Abstract

This paper examines the embodiment of the theme of separation in the song texts recorded in 1951 and 2007 from the Chuvash settlers of the Kemerovo region. This theme is present in guest and recruit songs, in the songs of immigrants created in the process of forced resettlement of the Chuvash to new lands. In aphoristic short-plot songs, the theme of separation often manifests itself in the form of separate words and verbal turns – “signs” that point to it. In guest songs, the theme of separation is conveyed most often through images of memories, distant distances, abandonment, sadness. “Signs” of crying, farewell, big cities, symbolizing the foreign side, prevail precisely in recruit songs; in them, the theme of separation sounds especially dramatic and tense. In the songs of the settlers, the images present in the guest and recruit songs are summed up.
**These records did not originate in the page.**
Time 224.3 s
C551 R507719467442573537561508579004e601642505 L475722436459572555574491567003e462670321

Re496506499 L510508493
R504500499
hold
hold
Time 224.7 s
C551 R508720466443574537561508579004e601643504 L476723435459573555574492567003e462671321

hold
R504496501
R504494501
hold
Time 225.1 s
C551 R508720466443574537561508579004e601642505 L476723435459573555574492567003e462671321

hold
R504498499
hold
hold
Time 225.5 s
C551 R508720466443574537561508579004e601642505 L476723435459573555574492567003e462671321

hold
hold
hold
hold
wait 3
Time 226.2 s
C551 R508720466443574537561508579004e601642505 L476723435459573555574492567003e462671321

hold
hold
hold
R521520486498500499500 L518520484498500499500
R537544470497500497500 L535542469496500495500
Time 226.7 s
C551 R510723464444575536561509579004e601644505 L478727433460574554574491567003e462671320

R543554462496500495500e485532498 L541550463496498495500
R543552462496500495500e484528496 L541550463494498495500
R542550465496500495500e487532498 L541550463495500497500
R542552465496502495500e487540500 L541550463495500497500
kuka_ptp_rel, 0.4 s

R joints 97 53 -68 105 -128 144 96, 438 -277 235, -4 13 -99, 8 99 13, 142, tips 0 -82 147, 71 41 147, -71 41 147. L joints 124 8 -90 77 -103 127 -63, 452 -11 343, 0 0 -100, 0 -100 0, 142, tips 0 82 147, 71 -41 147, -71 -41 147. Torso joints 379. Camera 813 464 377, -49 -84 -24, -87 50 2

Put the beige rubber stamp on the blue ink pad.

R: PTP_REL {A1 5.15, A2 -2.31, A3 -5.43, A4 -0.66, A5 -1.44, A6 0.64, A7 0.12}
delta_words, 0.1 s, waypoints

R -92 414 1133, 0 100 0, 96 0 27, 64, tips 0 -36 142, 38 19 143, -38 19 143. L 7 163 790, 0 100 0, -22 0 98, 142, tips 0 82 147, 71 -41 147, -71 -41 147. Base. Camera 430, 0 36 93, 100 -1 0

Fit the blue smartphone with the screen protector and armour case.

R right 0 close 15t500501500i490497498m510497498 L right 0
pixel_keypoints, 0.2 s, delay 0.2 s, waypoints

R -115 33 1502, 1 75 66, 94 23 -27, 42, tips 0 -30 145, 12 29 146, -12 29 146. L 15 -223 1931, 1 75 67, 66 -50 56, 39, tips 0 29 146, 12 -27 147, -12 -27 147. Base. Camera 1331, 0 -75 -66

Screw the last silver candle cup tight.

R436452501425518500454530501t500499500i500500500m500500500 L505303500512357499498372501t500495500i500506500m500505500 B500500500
In addition, in the songs of the settlers there are detailed descriptions of the move and the harsh living conditions in new places. Probably, such a topic was relevant specifically for the bearers of the tradition in the middle of the 20th century, which is associated with their memories of forced resettlement in Siberia at the beginning of the 20th century, as well as with the memory of the difficult trials of the period of the Great Patriotic War. Despite the absence of song variants in the recordings of different times considered by us, there is a certain continuity in the folklore samples of the local Chuvash tradition of the Kemerovo region. It manifests itself in the similar themes of a number of the considered songs and the features of its expression (general words are “signs” indicating the theme of separation, the principle of two-link figurative parallelism is preserved in many texts).